Calm tech certification "rewards" less distracting tech

Site and Certification Irony

  • Multiple commenters note the irony of reading about “calm tech” on a site covered with account popups, cookie banners, and animated UI.
  • Some argue organizations like IEEE could model low-friction, 1st‑party‑only cookie patterns instead of heavy consent walls.

What “Calm Tech” Means (and Where It Blurs)

  • Core idea: technology should live at the periphery of attention, surfacing only when needed.
  • Several people think “calm” is subjective (e.g., always‑visible wall clocks vs tap‑to‑wake).
  • Debate over including repairability and materials in a calmness certification; some see it as orthogonal but still important.

Skepticism About the Certification and Product Choices

  • Difficulty finding a complete device list; existing list criticized for placeholder text, missing specs, and marketing‑heavy sites.
  • Some certified products (timers, e‑ink devices, “digital detox” tools) are seen as low‑hanging fruit or solving minor/non‑problems.
  • Concern that it becomes a paid “green checkmark” with limited real impact unless governments or standards bodies adopt it.

Smartphones, Distraction, and Calm Alternatives

  • Strong theme: smartphones are simultaneously indispensable tools (maps, calls, messaging) and major attention sinks.
  • People describe reverting to old iPods, simple phones, or greyscale/low‑refresh displays to reclaim focus.
  • View that incentives (ad‑driven engagement) are the main obstacle, not lack of design knowledge.

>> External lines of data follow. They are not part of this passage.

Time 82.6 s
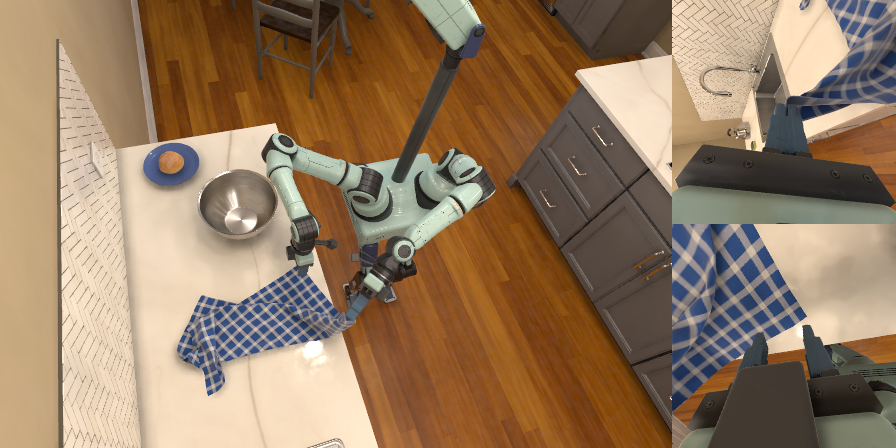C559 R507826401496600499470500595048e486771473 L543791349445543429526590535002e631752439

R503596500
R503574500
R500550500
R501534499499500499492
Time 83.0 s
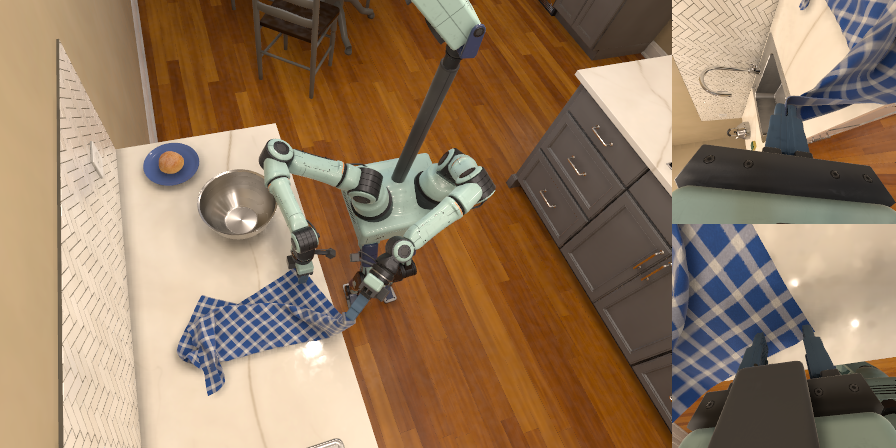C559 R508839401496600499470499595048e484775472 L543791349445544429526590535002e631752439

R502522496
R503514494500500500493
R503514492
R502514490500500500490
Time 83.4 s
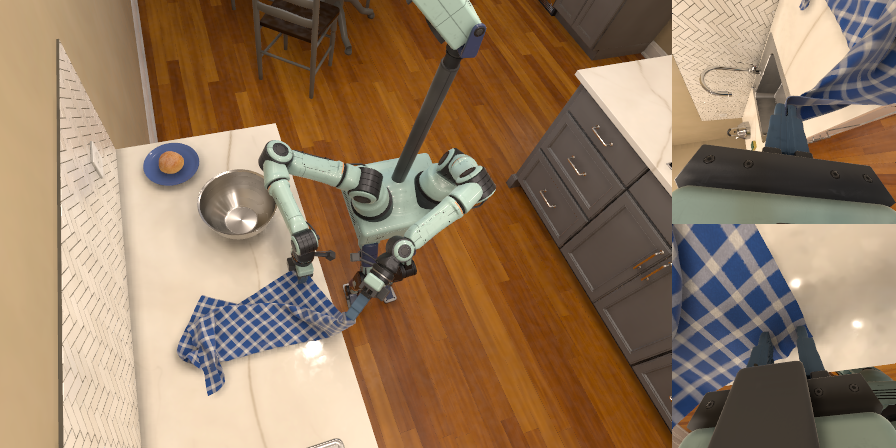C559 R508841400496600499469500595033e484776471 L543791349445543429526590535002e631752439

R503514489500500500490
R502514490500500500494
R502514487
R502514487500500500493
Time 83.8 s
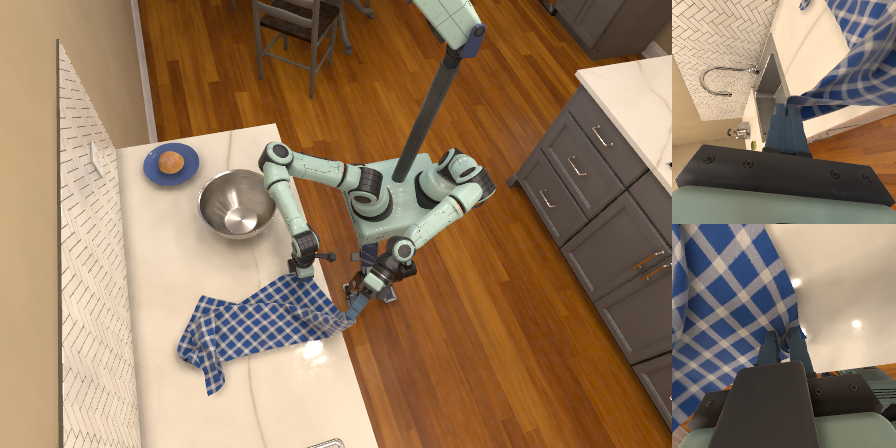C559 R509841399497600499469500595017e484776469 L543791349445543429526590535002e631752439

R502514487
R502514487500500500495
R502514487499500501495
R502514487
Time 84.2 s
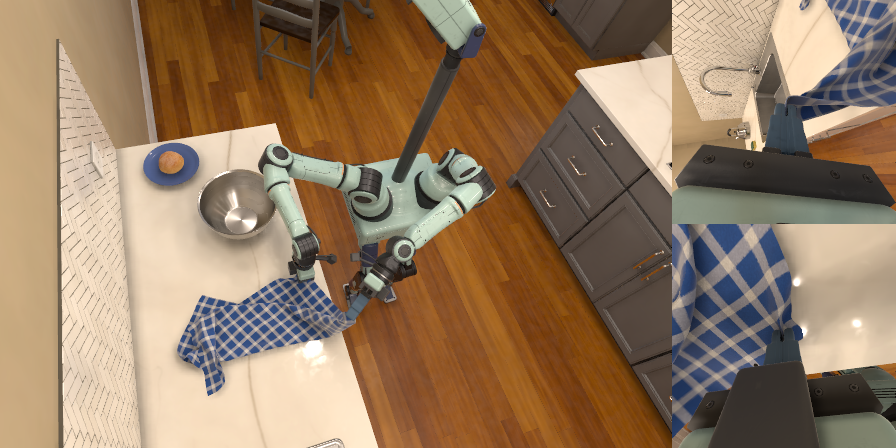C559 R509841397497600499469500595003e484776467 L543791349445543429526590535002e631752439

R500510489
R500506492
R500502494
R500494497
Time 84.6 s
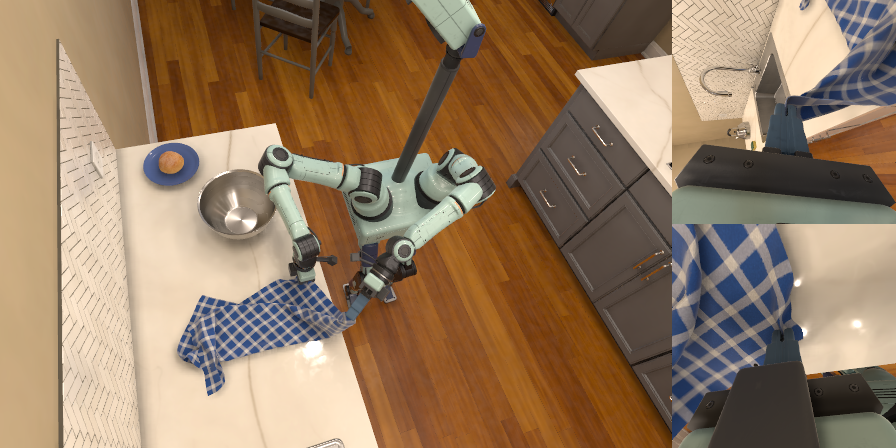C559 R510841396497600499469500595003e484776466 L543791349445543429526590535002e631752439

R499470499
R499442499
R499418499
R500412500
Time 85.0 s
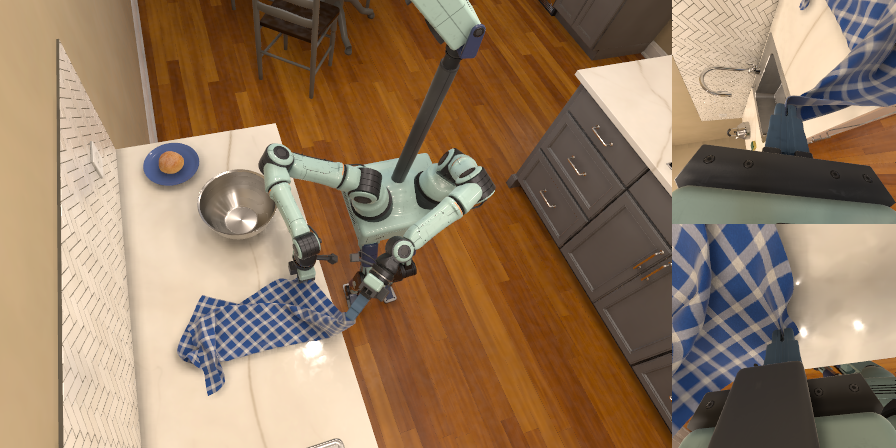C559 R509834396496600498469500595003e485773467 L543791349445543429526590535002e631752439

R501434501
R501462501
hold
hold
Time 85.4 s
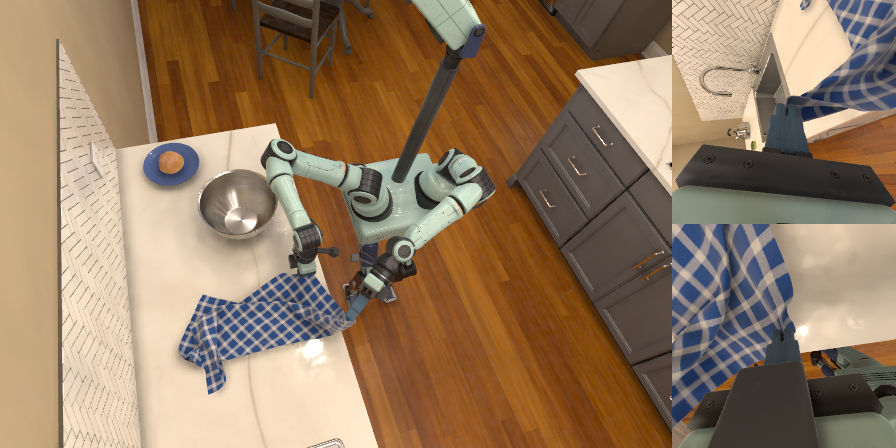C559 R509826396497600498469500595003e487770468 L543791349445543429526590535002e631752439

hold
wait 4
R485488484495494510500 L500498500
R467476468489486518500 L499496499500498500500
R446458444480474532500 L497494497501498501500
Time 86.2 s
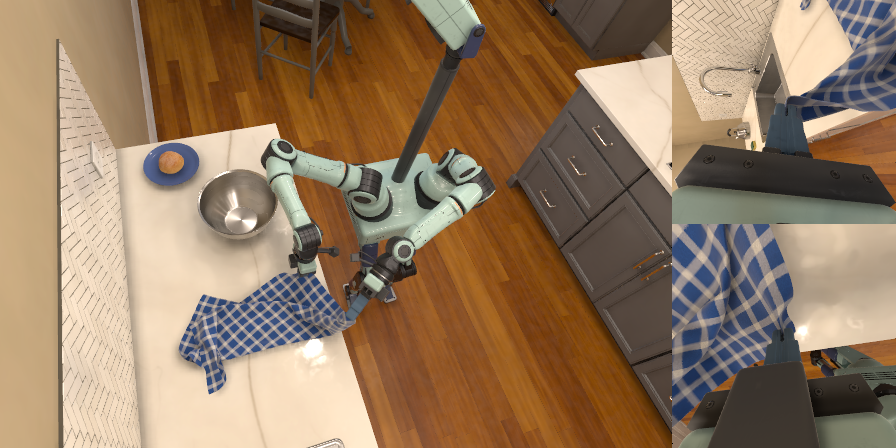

Hardware and Interaction Design

  • Preference for analog controls or single‑purpose devices: physical knobs, simple UX, dedicated brightness dials.
  • Complaints about bright blue LEDs; some want “no LEDs” or hardware switches to disable lights.
  • Historical comparisons: one‑knob radios and intelligent route‑setting systems as good “calm” UX precedents.

Wearables and Invisible Tech

  • Sleep headbands and HR monitors discussed as ideal calm tech when they “just work” with minimal interaction.
  • Tension between magic‑feeling, no‑controls devices and the frustration when opaque pairing or configuration fails.
  • Some argue on‑device buttons/settings are often calmer than app‑based configuration.

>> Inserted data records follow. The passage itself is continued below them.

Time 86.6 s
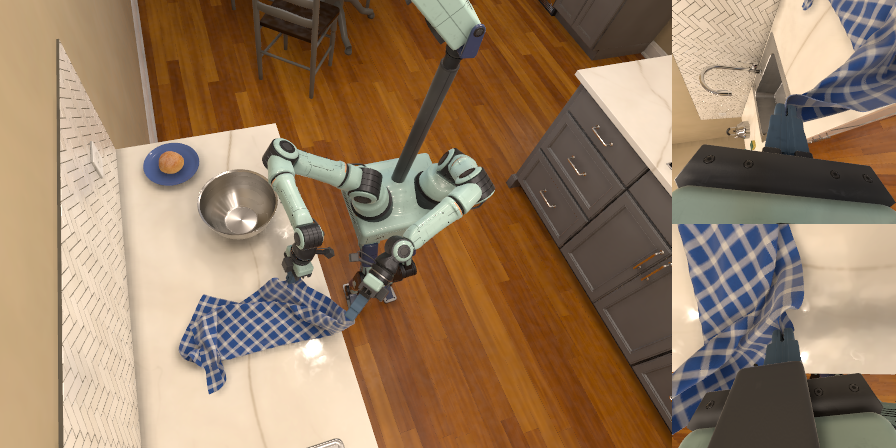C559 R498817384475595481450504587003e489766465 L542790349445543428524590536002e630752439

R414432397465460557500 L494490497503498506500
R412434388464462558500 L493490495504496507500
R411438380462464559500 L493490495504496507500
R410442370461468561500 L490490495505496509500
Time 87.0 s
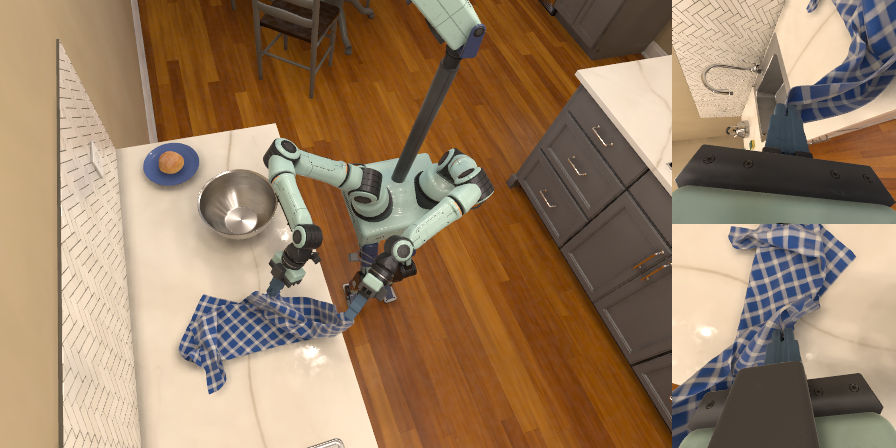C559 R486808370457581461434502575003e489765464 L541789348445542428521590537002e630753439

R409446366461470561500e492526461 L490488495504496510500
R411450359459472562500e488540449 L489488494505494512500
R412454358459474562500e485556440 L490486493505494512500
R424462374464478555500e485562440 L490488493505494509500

Paper vs E‑ink for Calm Note‑Taking

  • Notebooks and pens praised as inherently calm, cheap, and distraction‑free.
  • Others defend e‑ink tablets (reMarkable, Kindle Scribe, Supernote, etc.) for linking, reordering, infinite pages, and screen‑sharing.
  • Experiences differ: some find e‑ink incremental but transformative; others revert to paper as more satisfying and simpler.